Of course, the battery has to be charged. A small solar panel takes care of this, producing power on the order of tens of milliwats in direct sunlight. This is tiny, but remember, this battery only stores about 50 mWhr of energy, so even these pathetic panels can charge up the battery in a day of sunlight no-problem. What I assume is a rectifying diode makes sure that battery power doesn't flow back into the solar panel at night.
But this light is only supposed to turn on at night - it needs a sun sensor! The way these lights do this without raising the cost is actually pretty cool. Onboard the circuit board is a small transistor-like device with 4 pins. Using this device, the solar panel itself becomes a sun sensor, serving double duty by charging the battery and detecting the sunset.
I've been unable to dig up a datasheet on what exactly these are, but they are present in every dollar store light I've seen. From observing how they operate, I think I've been able to work out what they do. Two of the pins of the device act like an electronic switch, with the default state being closed - current can flow across the pins as if it was a shorted wire.
The other two pins convert the solar panel into a light sensor. When the panel is in the dark, it doesn't produce much voltage or current, and the transistor-like thing keeps the other two pins shorted. But, when the panel is exposed to light, it does produce a voltage difference, which when fed into the pins of the black device cuts the connection between the other two pins. Since the two switch pins connect the battery to the light-producing part of the circuit, the LED doesn't turn on in the sunlight!
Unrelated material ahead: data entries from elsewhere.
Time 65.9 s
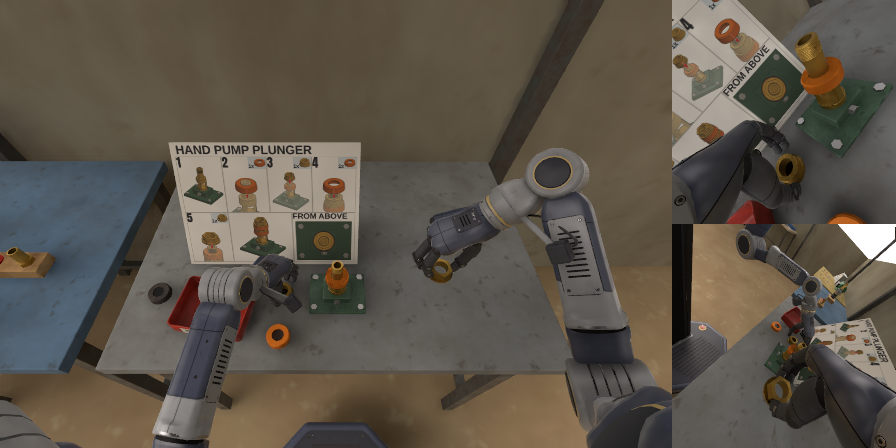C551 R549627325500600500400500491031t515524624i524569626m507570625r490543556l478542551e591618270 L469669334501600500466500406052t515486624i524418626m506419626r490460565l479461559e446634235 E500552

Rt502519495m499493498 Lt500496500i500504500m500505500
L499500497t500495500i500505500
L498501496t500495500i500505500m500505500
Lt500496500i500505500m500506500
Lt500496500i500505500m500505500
I also assume that this black device contains some sort of diode/rectifier capability, as otherwise the battery would push current back into the solar panel at night.
Adding a dedicated solar sensor would likely raise the cost of this thing over $1, which is why I find this solution somewhat interesting.
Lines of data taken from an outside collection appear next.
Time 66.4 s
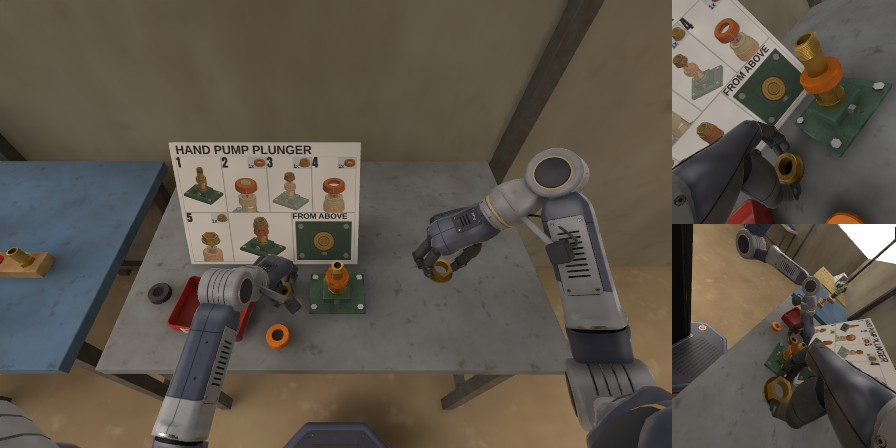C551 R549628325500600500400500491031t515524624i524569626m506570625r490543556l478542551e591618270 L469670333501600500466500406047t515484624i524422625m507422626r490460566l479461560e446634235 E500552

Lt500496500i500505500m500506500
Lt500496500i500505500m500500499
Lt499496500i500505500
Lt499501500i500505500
There's a circuit design often referenced online called the Joule Thief. This device lets you use a toroidal coil from an old light bulb to produce a circuit that will light a LED off of dead batteries, for quite a long time. The rest of the solar light circuit actually serves a similar purpose.
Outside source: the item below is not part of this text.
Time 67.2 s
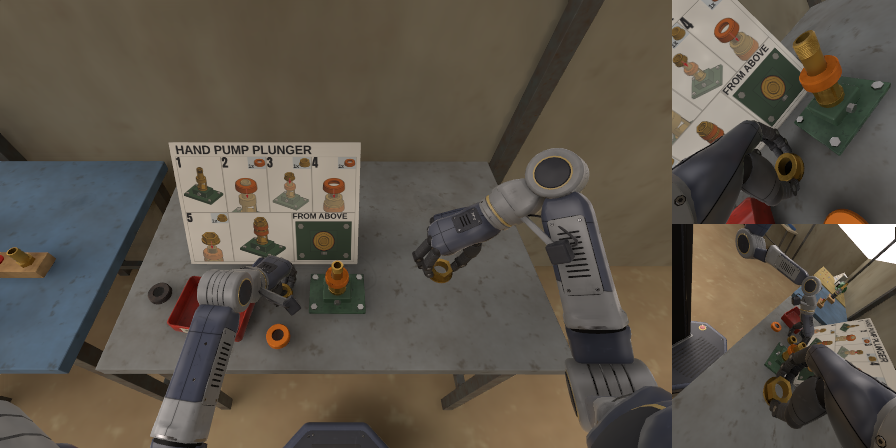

NiMH batteries only charge up to about 1.2 Volts. This is far too low to light up a LED alone, as visible LEDs typically require at least 1.8 Volts (although infrared LEDs can go much lower). But adding another battery would be expensive, and would require upgrading the solar panel charging part of the device. To get around this, the manufacturers of these lights use a little voltage booster to convert the 1.2 Volts from the NiMH battery into pulses of much higher voltage that can ignite a LED and produce light (the pulses happen to fast that you don't notice it and only see the light on constantly). A small inductor (one of just six components in this device if you count the on/off switch) does the job here, as in most voltage boosters.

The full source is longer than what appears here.